Everyone: Please please please don't write your books in Google Docs. Frankly don't use Google Drive for personal stuff.
Their terms of service say they take down stuff like content related to terrorism and trafficking, but this Google Sheet was literally a list of movies I'd watched this year and books I'd read.
Holy smokes, guys. It's way worse than I thought. Google actually took away access to every single file of fiction writing I'd made on that account. BUT I backed it all up on Scrivener yesterday by coincidence. So I haven't lost my work, but I could have just lost the 12,000 words I've written this month after a year of really intense writer's block. I honestly don't know what that would have done to my psyche.
Please be careful out there, folks! <3
update on this: I had no way whatsoever to get my files back through my personal Gmail account. Google says you can file an appeal, but you need to access the document first, and every time I clicked a document, it disappeared! Kafkaesque nightmare company!!!
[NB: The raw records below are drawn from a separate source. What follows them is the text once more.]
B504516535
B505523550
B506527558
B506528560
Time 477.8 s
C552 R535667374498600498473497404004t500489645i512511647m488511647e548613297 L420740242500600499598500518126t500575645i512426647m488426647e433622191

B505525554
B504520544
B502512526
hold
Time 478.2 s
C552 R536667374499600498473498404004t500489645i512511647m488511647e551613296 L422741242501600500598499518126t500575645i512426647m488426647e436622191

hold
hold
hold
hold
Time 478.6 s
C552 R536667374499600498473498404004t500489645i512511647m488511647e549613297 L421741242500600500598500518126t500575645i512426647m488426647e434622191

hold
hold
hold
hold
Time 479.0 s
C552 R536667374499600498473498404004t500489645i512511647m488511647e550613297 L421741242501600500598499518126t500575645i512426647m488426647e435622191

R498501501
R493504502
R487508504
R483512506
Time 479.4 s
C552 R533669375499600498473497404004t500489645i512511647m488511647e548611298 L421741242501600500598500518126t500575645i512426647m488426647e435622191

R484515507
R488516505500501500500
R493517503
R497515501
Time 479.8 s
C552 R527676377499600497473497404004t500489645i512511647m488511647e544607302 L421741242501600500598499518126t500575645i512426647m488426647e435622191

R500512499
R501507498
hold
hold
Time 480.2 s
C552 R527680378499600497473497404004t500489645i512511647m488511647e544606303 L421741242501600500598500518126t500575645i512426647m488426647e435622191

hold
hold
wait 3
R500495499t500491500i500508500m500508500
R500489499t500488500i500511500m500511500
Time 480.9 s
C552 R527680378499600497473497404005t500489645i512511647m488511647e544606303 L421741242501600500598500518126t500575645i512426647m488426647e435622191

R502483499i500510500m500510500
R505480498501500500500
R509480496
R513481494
I have a separate business Gmail account, and when you have a business account, you can contact actual human customer service. (They still make it pretty difficult to figure out how to do this, but by no means impossible.)
I video chatted with a very nice man who is not responsible for Google's garbage. He restored my files!!! But he couldn't tell me why everything had disappeared, and he said it's perfectly likely it'll happen again. Additionally, if I didn't have a business account and if he wasn't a chill guy, I may not have ever gotten my files back.
Google is raising the price of their business accounts because they're forcing planet-destroying AI features on us, so I already wanted to stop using Gmail for my business.
I made a ProtonMail account, and I'm happy to pay them for storage. ProtonMail claims it doesn't have access to your files; everything is encrypted, which makes it more appropriate for me to use for my business anyway.
And first I was bummed that they don't have an equivalent to Google Sheets, but they actually do! You can just build your own sheets straight in a doc:
It'll take time and effort to extract myself as much as possible from Google, but I'm sure it'll be worth it. So far so good.